Was allerdings beide Versionen nicht können und Alexa schon seit der ersten Stunde, ist eine anständige Gerätesynchronisation. Spreche ich im Bad den Magenta Speaker an, reagieren nicht selten alle und schalten ungewollt das Radio ein. Das bedeutet, dass alle gleichermaßen reagieren und der zweite nicht erkennt, dass der erste den Befehl bereits ausführt. Bei Alexa klappt das schon seit den Anfängen zuverlässig. Stellt man ihn auf "Magenta" ohne voran gestelltes Hallo um, war das versehentliche Zuhören so häufig, dass ich es wieder umgestellt habe. Davon waren Hausbewohner und Gäste sichtlich genervt, dass nicht mal jemand einen der kleinen als Geschenk mitnehmen wollte - das will schon was heißen.

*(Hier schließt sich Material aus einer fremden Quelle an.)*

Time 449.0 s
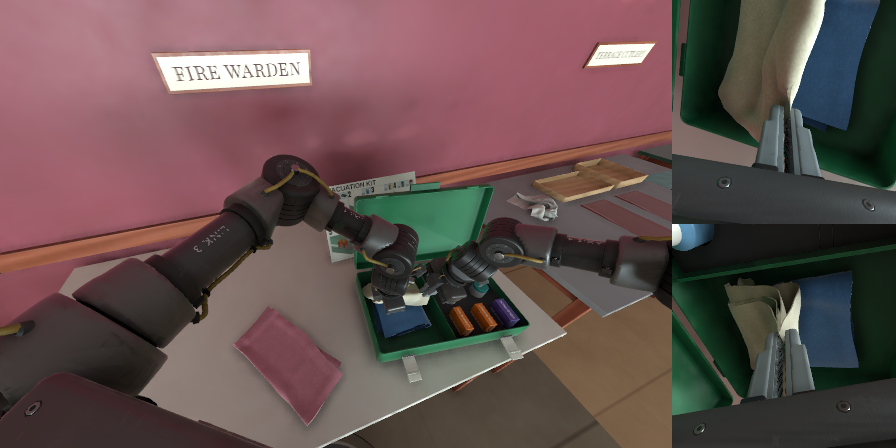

Im Echo-Verbund werden die Einschränkungen noch deutlicher. Die Hallo Magentas verstehen weder Drop-In, noch lässt sich kommunizieren und auch als Multi-Room-System ist keine Synchronisation möglich. Mehr noch, befinden sie sich gemeinsam mit Echos in einem Cluster, werden sogar die Echos gestört und eine synchronisierte Musikwiedergabe klappt nicht mal unter den Amazon-Geräten zuverlässig. Zwar funktionieren Ansprache-Sounds und Folgeantworten, nicht aber die Änderung des Aktivierungsworts. So passiert es auch hier, dass bei Zuruf von Alexa an einen Echo auch der Magenta Speaker einfach mit plappert, so dass die Echos bei uns nur noch auf Echo hören dürfen. Das Fernsteuern klappt weitgehend, Spotify lässt sich im Bad oder Esszimmer abspielen und auch kann die Wiedergabe beendet werden, beim Wecker hat man die Wahl, ob Magenta oder Alexa.

Abschließend sei noch hinzugefügt, dass die zwei Assistenten verwirren, vor Allem, wenn der Nachfolger im Bad nicht weiß, ob das Radio nun mit Alexa oderMagenta gestartet wurde, das kann beim Anhalten zu Problemen führen. Gleiches gilt für die Weckzeiten und auch das störte viele Anwender bei uns im Haushalt. Die Gründe, warum noch zwei bleiben durften, ist zunächst die DECT-Funktion und Namenansage, unbekannte Anrufer werden nur aufs Ortsnetz reduziert. Zudem klingt der große Magenta Speaker besser als der große Echo der zweiten Generation. Wenn ich die Teile aber zur UVP hätte kaufen müssen, dann würde ich mich schwärzer ärgern, als die dunkle Farbe des Magenta Speaker Mini. Ich habe beide in weiß und von der Telekom gab es Weihnachten 2020 für die Kleinen netterweise Aufkleber, die das Design etwas aufhübschen und schwierig anzubringen sind. So sieht unser Mini jetzt aus, wie ein Swimming Pool, was sich im Bad gut macht.